An interesting case was recently filed in the Federal District Court in the Northern District of Illinois. Call it: The Case of the Phantom Copyrights. On February 14, 2013, noted Sherlock Holmes scholar, Professor Leslie S. Klinger, filed a declaratory judgment suit against the estate of the late Sir Arthur Conan Doyle (the original author of the Sherlock Holmes books), asking the court to acknowledge that the characters of Holmes and Watson are in the public domain and as such are no longer protected by copyright in the U.S. At issue is whether or not the Conan Doyle estate can prevent a third party (in this case, Professor Klinger) from writing stories, movies or other creative works featuring the Sherlock Holmes and Watson characters made famous in the original Conan Doyle works.
Conan Doyle wrote a total of four novels and fifty-six short stories featuring the famous detective. These stories first appeared in publication in 1887. The copyrights in all of Conan Doyle’s works expired in the United Kingdom in 1980 and are public domain there. The issue in the case is the status of the copyrights under U.S. law. The length of the term of copyright protection under U.S. law is somewhat complex as a result of the interplay between the old Copyright Act of 1909 (which had a fixed set of two copyright terms of 28 years each and applied to works first created prior to January 1, 1978) and the current Copyright Act of 1976 (which created a new “life of author plus” method for determining the copyright term and applies to all works first created after January 1, 1978). For pre-1978 works, U.S. copyright law provides that all works published in the United States prior to 1923 are now in the public domain, and that is not in dispute because the maximum 56 years of copyright protection expired. However, for pre-1978 works that were published after 1923 but before 1963, if the copyright was registered, the Copyright Act of 1976 provides that its term lasts for 95 years.
The Conan Doyle estate admits that those Sherlock Holmes works published prior to 1923 (which are the overwhelming majority of the works) now are in the public domain under U.S. law. However, the estate bases its copyright ownership claims on the fact that it registered the copyright to The Case Book (which was published in the United States in 1927) in 1981 and, therefore, is subject to the 95 year copyright term. That 95 year copyright term on The Case Book is set to expire in 2023.
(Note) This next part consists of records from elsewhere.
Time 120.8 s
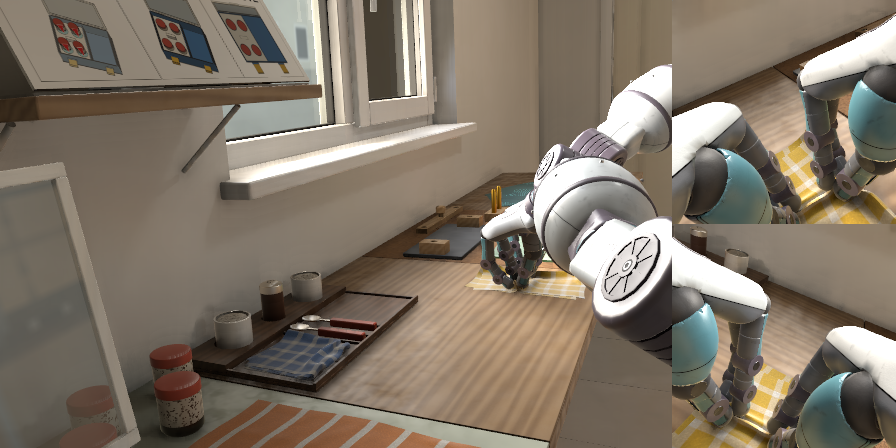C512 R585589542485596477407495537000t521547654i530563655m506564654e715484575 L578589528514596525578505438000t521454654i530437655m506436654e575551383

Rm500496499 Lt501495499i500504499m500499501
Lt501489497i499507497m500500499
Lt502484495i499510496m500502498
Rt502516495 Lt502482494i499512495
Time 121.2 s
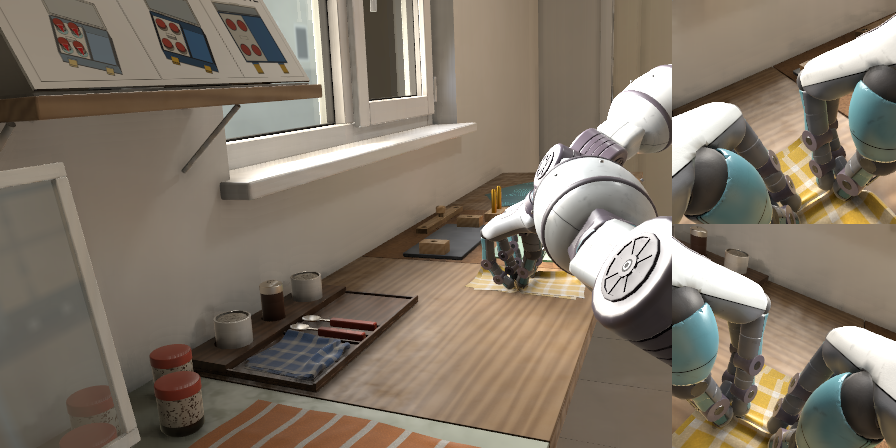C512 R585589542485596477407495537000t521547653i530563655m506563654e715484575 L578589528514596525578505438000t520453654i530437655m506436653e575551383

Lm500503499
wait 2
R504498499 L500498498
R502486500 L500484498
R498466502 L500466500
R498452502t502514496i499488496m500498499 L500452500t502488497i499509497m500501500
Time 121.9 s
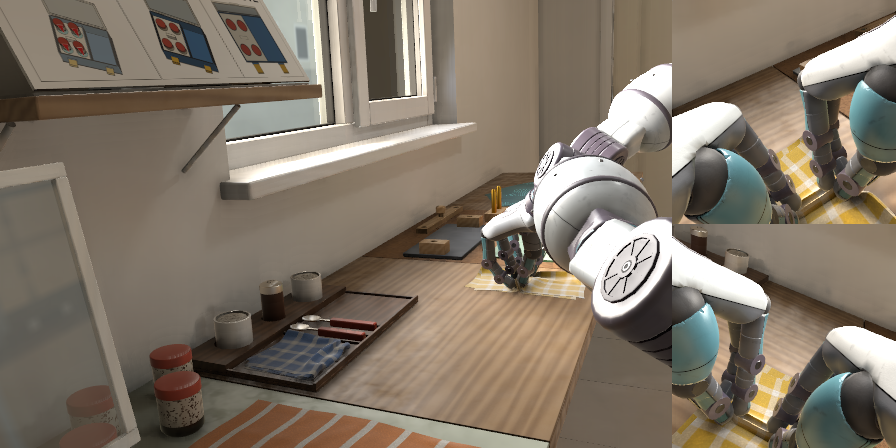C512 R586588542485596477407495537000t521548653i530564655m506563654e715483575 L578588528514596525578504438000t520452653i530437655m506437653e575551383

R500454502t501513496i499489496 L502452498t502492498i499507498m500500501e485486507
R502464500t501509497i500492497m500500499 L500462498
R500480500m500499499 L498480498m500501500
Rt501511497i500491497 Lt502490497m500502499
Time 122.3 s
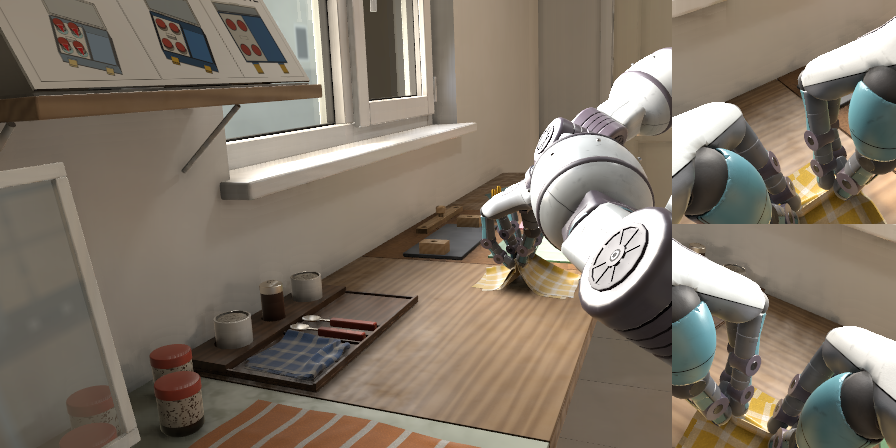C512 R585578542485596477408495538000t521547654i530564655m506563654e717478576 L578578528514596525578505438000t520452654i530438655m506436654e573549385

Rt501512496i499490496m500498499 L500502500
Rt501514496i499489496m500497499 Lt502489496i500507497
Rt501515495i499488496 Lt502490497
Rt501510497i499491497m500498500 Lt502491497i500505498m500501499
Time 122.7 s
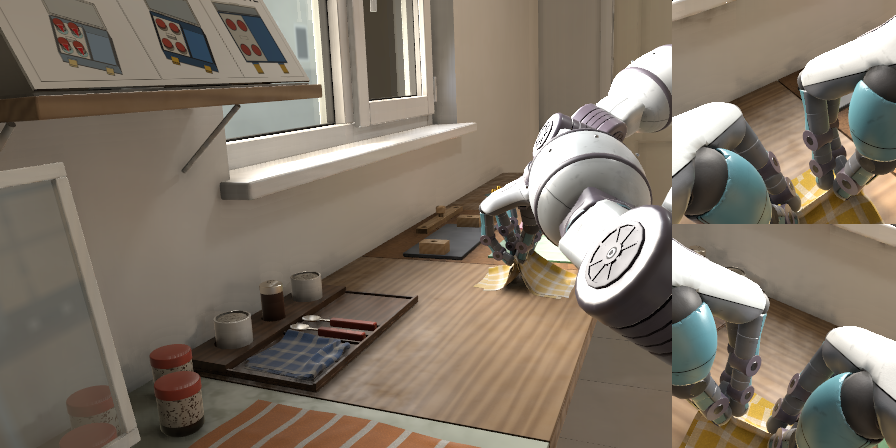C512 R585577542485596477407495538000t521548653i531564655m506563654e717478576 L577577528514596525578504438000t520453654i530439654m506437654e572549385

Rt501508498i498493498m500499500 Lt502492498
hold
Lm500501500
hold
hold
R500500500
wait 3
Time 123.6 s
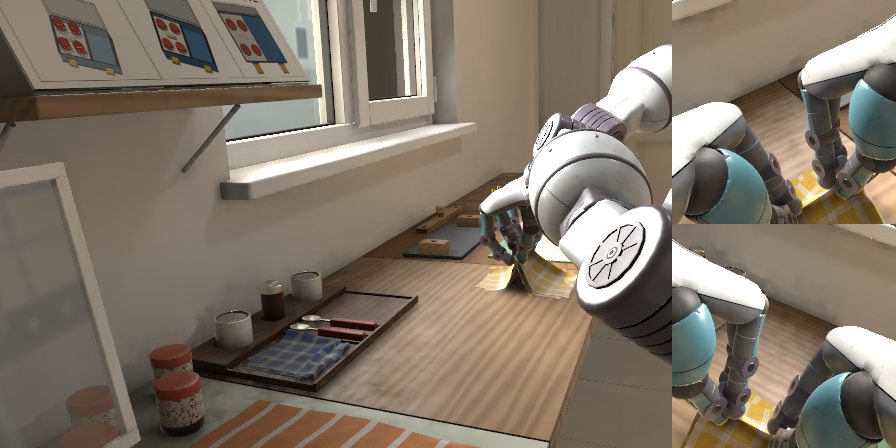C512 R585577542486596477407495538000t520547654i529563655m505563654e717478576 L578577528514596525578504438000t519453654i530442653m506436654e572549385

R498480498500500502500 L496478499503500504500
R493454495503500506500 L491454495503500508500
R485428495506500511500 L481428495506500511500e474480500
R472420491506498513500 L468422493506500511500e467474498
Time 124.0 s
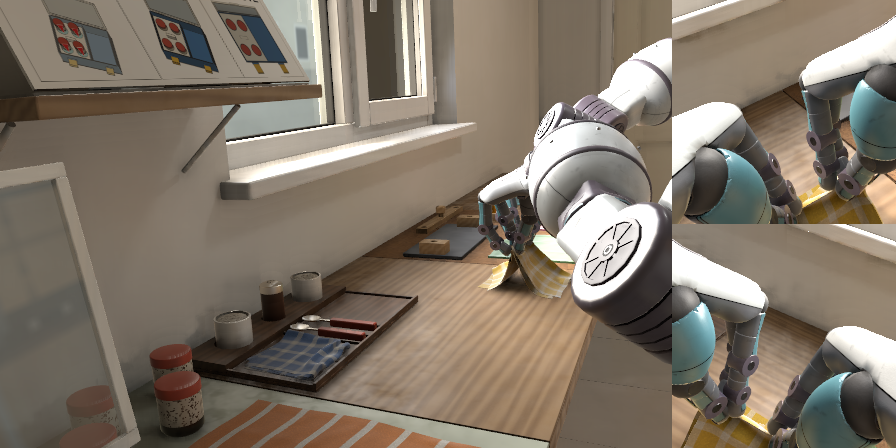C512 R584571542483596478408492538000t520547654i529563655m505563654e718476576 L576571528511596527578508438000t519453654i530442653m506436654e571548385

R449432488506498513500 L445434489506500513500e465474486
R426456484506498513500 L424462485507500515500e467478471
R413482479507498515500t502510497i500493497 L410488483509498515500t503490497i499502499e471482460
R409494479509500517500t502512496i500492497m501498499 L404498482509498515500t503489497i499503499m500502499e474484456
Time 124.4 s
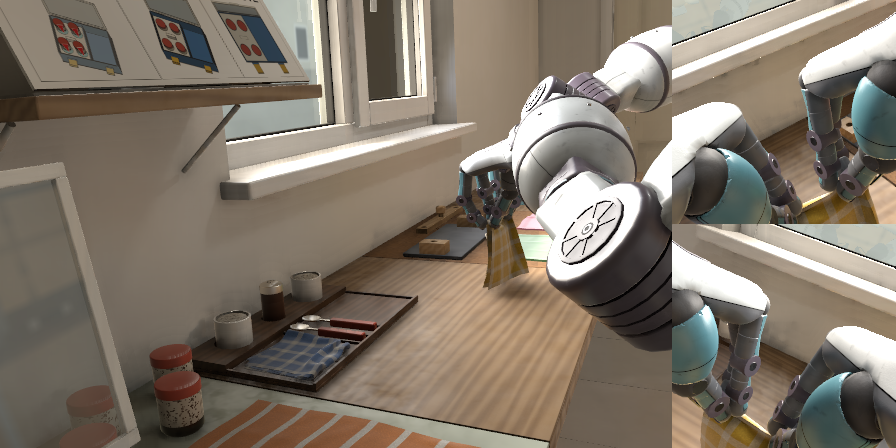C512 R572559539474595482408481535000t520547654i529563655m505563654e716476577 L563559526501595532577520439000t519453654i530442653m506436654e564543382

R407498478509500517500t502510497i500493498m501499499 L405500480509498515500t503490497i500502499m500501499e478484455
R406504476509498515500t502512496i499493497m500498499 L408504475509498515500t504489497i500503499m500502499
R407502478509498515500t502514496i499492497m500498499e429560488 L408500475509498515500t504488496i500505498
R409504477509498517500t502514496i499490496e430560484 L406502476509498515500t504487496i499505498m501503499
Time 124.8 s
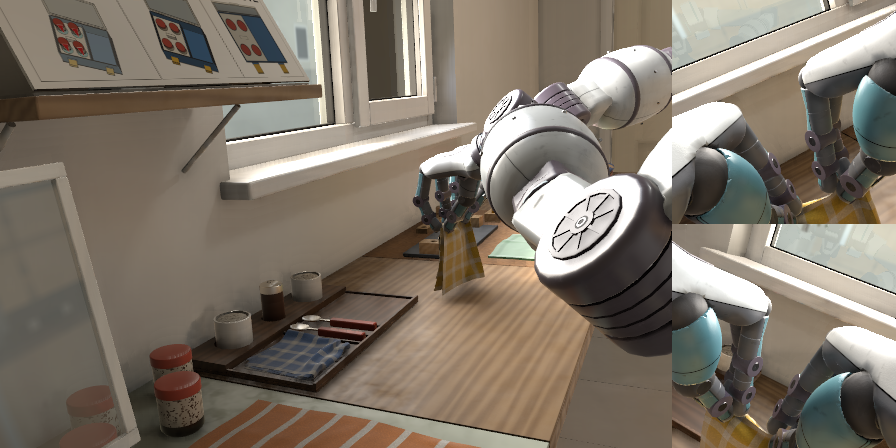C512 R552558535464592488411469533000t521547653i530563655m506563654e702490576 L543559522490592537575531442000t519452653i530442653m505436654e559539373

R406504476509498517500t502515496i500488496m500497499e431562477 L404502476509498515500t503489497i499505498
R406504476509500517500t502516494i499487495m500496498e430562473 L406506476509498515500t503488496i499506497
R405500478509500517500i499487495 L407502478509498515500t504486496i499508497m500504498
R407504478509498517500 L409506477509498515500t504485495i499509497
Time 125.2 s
The legal issue at hand is the right of the Conan Doyle estate to insist that anyone writing a modern “Sherlock Holmes” story must obtain a license from them on the basis that the characters from the original works are protected by the unexpired copyright which applies to the later works. Over the years, there have been many parties who have created works based on the characters from the original works. Examples include the Robert Downey, Jr. films over the past couple of years and the new television series, Elementary. In many cases, parties desiring to create new works, such as those productions, have agreed to obtain licenses from the Conan Doyle estate (largely, I believe, as a form of “insurance policy” against a suit). However, Professor Klinger has refused to obtain such a license because he believes that the characters created in the first Sherlock Holmes works are now in the public domain and free for all to use.
As I previously noted in my February 20, 2013 blawg post, the owner of a copyright under U.S. law actually owns a “bundle” of rights. Included within this bundle is the right to prepare derivative works based upon the original work. However—and this is a critical point—the copyright in a derivative work only extends to the portion changed or added to the original work. For example, if I were to write a musical arrangement of The Star Spangled Banner, I would own a copyright in that arrangement. As such, I would have the right to prevent another party from copying my arrangement. That right would not extend, however, to preventing someone else from copying the original piece and doing their own arrangement.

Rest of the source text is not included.